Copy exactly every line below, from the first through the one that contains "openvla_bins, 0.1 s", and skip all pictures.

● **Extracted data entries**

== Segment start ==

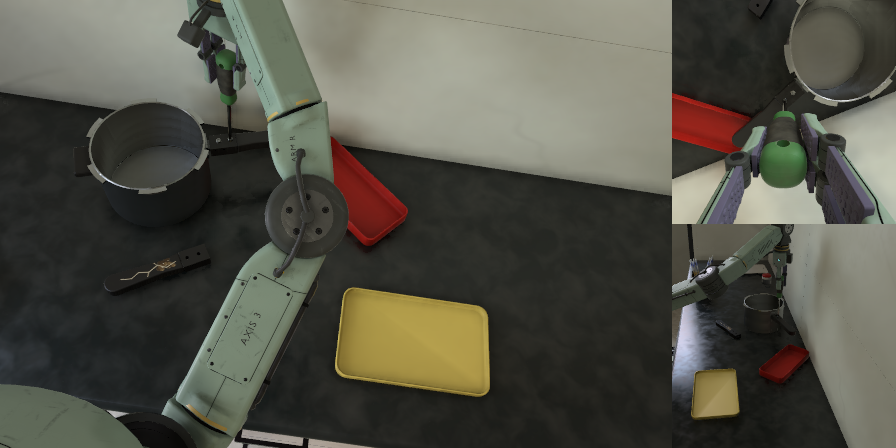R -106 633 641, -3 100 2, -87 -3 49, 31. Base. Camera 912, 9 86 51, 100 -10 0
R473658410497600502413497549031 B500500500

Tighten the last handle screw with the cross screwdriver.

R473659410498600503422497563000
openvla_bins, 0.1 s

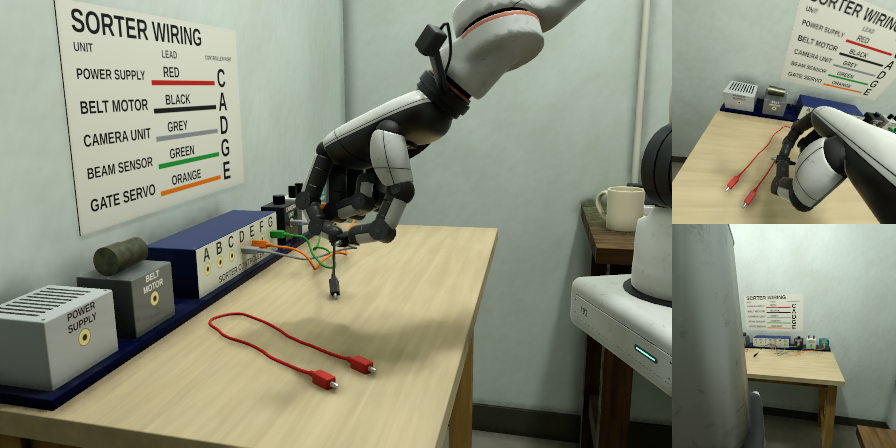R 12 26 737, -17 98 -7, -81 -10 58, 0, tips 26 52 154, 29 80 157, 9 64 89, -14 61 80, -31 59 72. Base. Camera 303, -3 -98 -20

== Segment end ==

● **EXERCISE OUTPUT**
R -106 633 641, -3 100 2, -87 -3 49, 31. Base. Camera 912, 9 86 51, 100 -10 0
R473658410497600502413497549031 B500500500

Tighten the last handle screw with the cross screwdriver.

R473659410498600503422497563000
openvla_bins, 0.1 s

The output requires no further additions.